In West Chicago, two teenage brothers have turned their fall into a rolling stakeout, shadowing federal immigration enforcers tied to Operation Midway Blitz. Armed with a body camera and a cellphone, 16-year-old Sam Luhmann and his 17-year-old brother, Ben, say they’re out to build a public record of agents’ stops, detentions, and courthouse interactions. Their curbside vigil has at times put them within arm’s reach of federal officers — and squarely in the middle of some tense confrontations.

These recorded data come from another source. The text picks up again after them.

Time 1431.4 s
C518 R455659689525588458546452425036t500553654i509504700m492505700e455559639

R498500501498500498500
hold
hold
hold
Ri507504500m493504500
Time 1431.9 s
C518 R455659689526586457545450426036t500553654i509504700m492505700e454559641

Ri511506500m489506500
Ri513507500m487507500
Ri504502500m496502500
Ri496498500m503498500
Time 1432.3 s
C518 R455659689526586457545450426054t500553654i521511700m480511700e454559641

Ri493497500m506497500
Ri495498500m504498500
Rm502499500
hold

According to the Chicago Tribune, the homeschooled brothers — raised by their mother, Audrey Luhmann — began patrolling around Sept. 15, amid stepped-up activity in heavily Latino suburbs. On Nov. 7 in Elgin, agents pulled them over and surrounded their car; an agent seized Sam’s phone and pushed him against the vehicle, the paper reported. The Tribune also notes that Sam sometimes wears a body camera, while Ben is a high school senior with plans to study music.
Operation Midway Blitz and why they patrol
Their routine runs alongside a months-long federal campaign in Chicago known as Operation Midway Blitz, launched in September and credited with hundreds of arrests — and plenty of legal blowback. As WBEZ reported, advocates and attorneys say the Broadview processing center has functioned as a longer-term detention site, with crowded conditions and limited access to counsel.
A federal judge has since ordered the release of more than 300 people detained during the operation, finding some arrests likely violated a consent decree and requiring expanded reporting from federal agencies, Politico reported. That courtroom scrutiny has only sharpened the stakes around what the brothers capture on video.
Protests and clashes outside Broadview
Street-level tensions have flared outside the Broadview facility. Federal agents at least once used tear gas and pepper balls to disperse protesters, the Guardian reported. Community groups have responded with rapid-response teams, legal hotlines, and rallies as arrests have stacked up this fall — the environment that neighbors like the Luhmanns say prompted them to keep watch.
What the brothers say they'll do next
The Chicago Tribune reports that the brothers plan to continue filming as long as the operation lasts, and that they may pivot to supporting affected families if the blitz slows. Family members and local supporters say their motivation is civic duty, not baiting agents.